Este género vegetal procedente del sudeste asiático tiene 29 especies reconocidas. Con un aire exótico, cuanta más luminosidad disfruten sus hojas, mayor será el contraste que ofrecerán

Con tantísima variedad de plantas de interior, ¿cuál elegir entre tanta belleza? La familia de las aráceas tiene muchas especies favoritas entre los cultivadores, como la famosa bandera blanca (Spathiphyllum wallisii) —presente en todas las floristerías—, la zamioculcas (Zamioculcas zamiifolia), la costilla de Adán (Monstera deliciosa), el anturio (Anthurium spp.), el poto (Epipremnum aureum)… Toda esta parentela es imprescindible en jardinería, y regalan oxígeno y estética a las casas en las que se las cuida.

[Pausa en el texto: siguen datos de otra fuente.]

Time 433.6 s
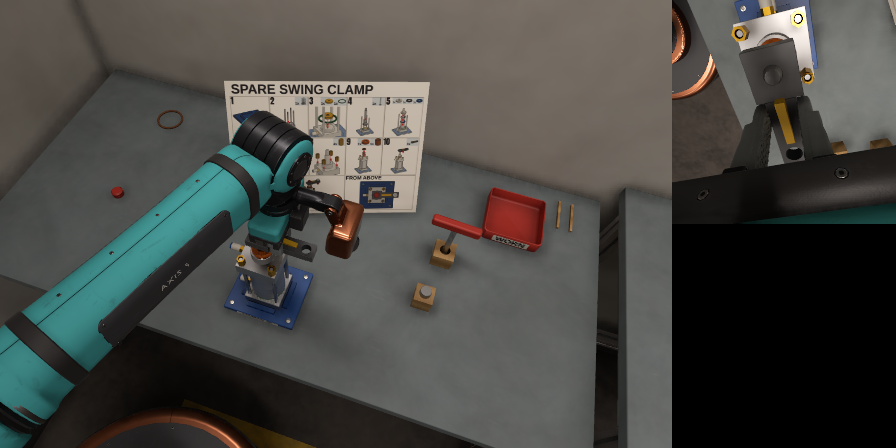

El género Aglaonema también participa de esta popularidad colectiva de las aráceas, aunque sea una integrante menos conocida por el público en general. Y es raro que no habite en más hogares, porque en el siglo pasado hubo varios tipos de aglaonemas realmente ubicuos, como el cultivar ‘Silver Queen’, muy habitual en las fotos de los libros jardineros de los años setenta y ochenta. En esas imágenes se aprecian aglaonemas en las composiciones con otras especies, donde ocupan el estrato más bajo sobre el cual se elevan los ficus (Ficus spp.) y las chefleras (Heptapleurum arboricola), sirviendo así de planta de acompañamiento.